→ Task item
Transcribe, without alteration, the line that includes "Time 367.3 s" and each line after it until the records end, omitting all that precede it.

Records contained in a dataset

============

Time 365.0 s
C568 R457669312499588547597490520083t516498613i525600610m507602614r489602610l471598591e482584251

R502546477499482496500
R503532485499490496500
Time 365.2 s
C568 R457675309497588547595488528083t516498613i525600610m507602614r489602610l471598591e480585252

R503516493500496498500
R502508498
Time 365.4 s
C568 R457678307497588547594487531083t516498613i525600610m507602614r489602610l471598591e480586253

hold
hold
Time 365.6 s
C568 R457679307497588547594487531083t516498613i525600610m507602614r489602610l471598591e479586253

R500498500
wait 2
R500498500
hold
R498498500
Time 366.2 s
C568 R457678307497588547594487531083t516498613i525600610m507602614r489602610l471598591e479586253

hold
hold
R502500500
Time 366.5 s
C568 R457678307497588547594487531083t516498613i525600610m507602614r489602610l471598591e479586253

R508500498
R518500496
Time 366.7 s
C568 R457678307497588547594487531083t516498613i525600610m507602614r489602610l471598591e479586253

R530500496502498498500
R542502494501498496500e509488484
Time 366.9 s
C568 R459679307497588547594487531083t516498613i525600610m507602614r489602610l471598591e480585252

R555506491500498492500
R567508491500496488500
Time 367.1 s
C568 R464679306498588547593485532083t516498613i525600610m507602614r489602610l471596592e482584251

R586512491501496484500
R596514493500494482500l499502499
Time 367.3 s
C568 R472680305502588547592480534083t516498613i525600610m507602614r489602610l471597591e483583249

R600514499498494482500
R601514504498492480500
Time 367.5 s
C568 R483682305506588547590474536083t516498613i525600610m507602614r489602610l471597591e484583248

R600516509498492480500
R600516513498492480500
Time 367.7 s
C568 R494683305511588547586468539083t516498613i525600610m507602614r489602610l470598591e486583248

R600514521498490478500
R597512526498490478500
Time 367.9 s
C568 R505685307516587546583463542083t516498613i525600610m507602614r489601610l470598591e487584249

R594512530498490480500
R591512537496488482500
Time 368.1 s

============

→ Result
Time 367.3 s
C568 R472680305502588547592480534083t516498613i525600610m507602614r489602610l471597591e483583249

R600514499498494482500
R601514504498492480500
Time 367.5 s
C568 R483682305506588547590474536083t516498613i525600610m507602614r489602610l471597591e484583248

R600516509498492480500
R600516513498492480500
Time 367.7 s
C568 R494683305511588547586468539083t516498613i525600610m507602614r489602610l470598591e486583248

R600514521498490478500
R597512526498490478500
Time 367.9 s
C568 R505685307516587546583463542083t516498613i525600610m507602614r489601610l470598591e487584249

R594512530498490480500
R591512537496488482500
Time 368.1 s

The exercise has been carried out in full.